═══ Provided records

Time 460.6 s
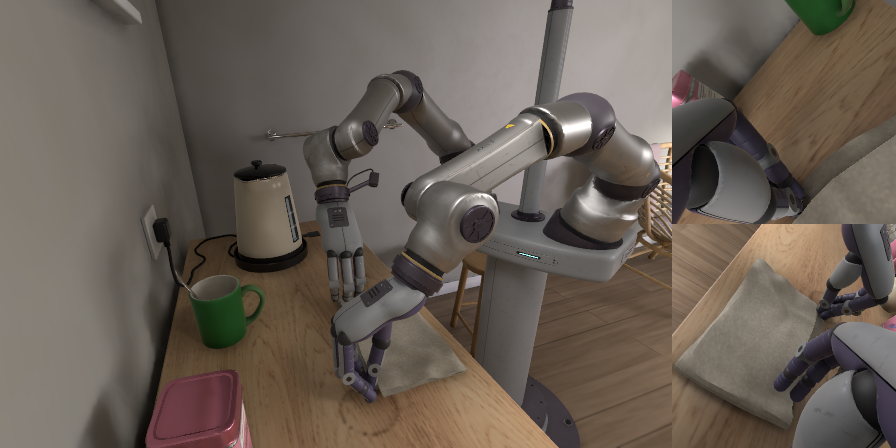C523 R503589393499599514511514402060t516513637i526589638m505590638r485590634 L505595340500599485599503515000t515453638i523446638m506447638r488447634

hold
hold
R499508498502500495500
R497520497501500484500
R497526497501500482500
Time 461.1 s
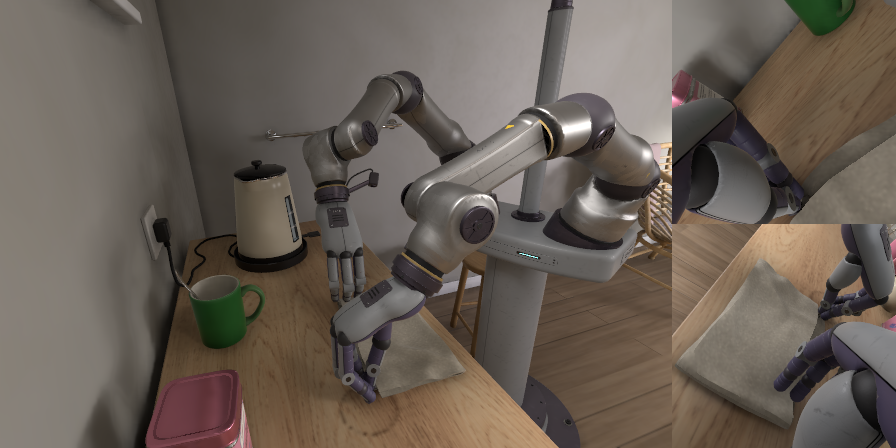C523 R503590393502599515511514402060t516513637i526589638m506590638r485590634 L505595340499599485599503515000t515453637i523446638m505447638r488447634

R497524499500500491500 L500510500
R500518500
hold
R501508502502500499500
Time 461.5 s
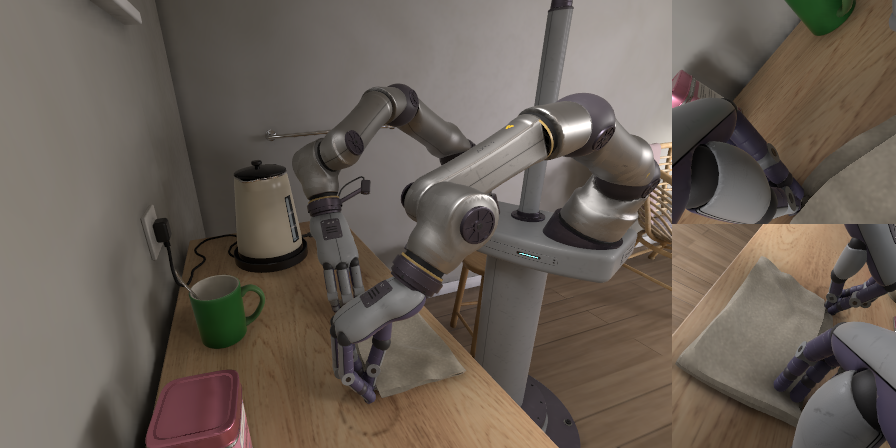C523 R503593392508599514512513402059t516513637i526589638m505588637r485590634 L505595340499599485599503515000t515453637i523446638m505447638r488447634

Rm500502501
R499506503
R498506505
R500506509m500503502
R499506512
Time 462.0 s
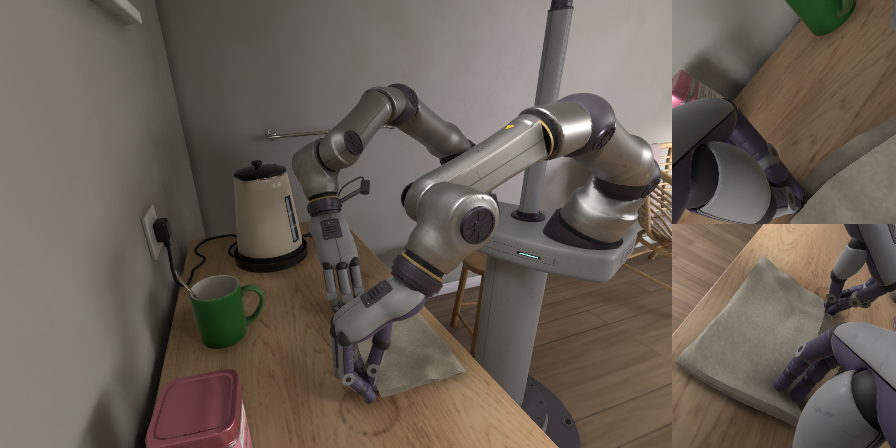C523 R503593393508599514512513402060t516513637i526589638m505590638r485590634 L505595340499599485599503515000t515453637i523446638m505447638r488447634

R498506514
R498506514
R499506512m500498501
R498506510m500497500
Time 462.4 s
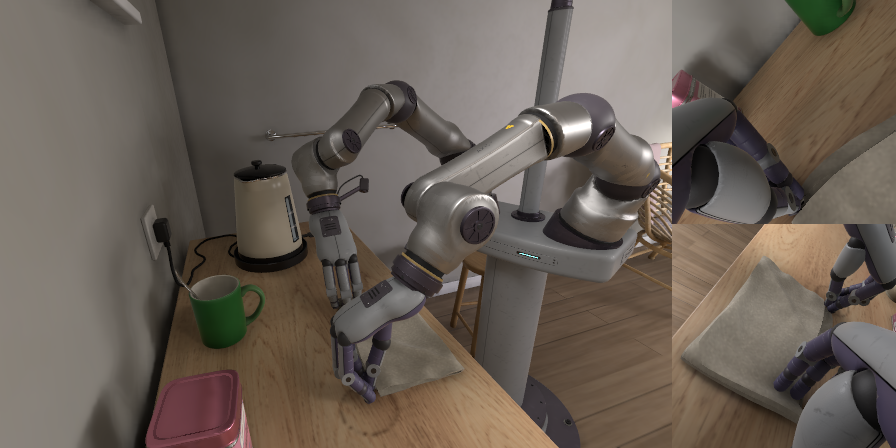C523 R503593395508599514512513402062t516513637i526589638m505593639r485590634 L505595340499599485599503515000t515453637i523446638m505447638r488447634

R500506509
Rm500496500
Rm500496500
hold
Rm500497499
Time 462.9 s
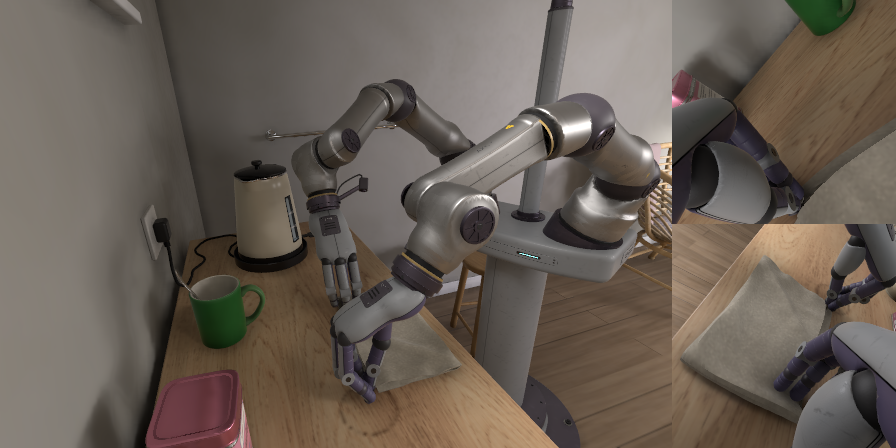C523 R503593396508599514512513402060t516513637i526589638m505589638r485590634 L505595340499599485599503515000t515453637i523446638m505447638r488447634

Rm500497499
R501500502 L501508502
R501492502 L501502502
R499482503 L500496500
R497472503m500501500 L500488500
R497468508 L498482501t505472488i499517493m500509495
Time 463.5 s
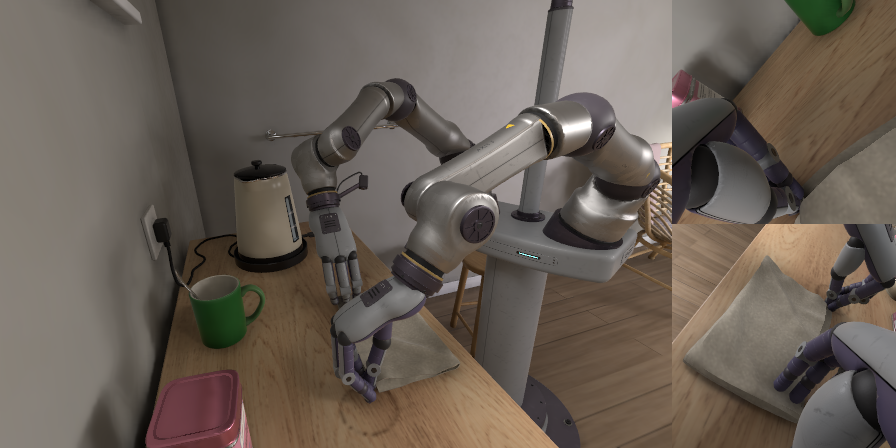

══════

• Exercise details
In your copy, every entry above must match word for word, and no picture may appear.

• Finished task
Time 460.6 s
C523 R503589393499599514511514402060t516513637i526589638m505590638r485590634 L505595340500599485599503515000t515453638i523446638m506447638r488447634

hold
hold
R499508498502500495500
R497520497501500484500
R497526497501500482500
Time 461.1 s
C523 R503590393502599515511514402060t516513637i526589638m506590638r485590634 L505595340499599485599503515000t515453637i523446638m505447638r488447634

R497524499500500491500 L500510500
R500518500
hold
R501508502502500499500
Time 461.5 s
C523 R503593392508599514512513402059t516513637i526589638m505588637r485590634 L505595340499599485599503515000t515453637i523446638m505447638r488447634

Rm500502501
R499506503
R498506505
R500506509m500503502
R499506512
Time 462.0 s
C523 R503593393508599514512513402060t516513637i526589638m505590638r485590634 L505595340499599485599503515000t515453637i523446638m505447638r488447634

R498506514
R498506514
R499506512m500498501
R498506510m500497500
Time 462.4 s
C523 R503593395508599514512513402062t516513637i526589638m505593639r485590634 L505595340499599485599503515000t515453637i523446638m505447638r488447634

R500506509
Rm500496500
Rm500496500
hold
Rm500497499
Time 462.9 s
C523 R503593396508599514512513402060t516513637i526589638m505589638r485590634 L505595340499599485599503515000t515453637i523446638m505447638r488447634

Rm500497499
R501500502 L501508502
R501492502 L501502502
R499482503 L500496500
R497472503m500501500 L500488500
R497468508 L498482501t505472488i499517493m500509495
Time 463.5 s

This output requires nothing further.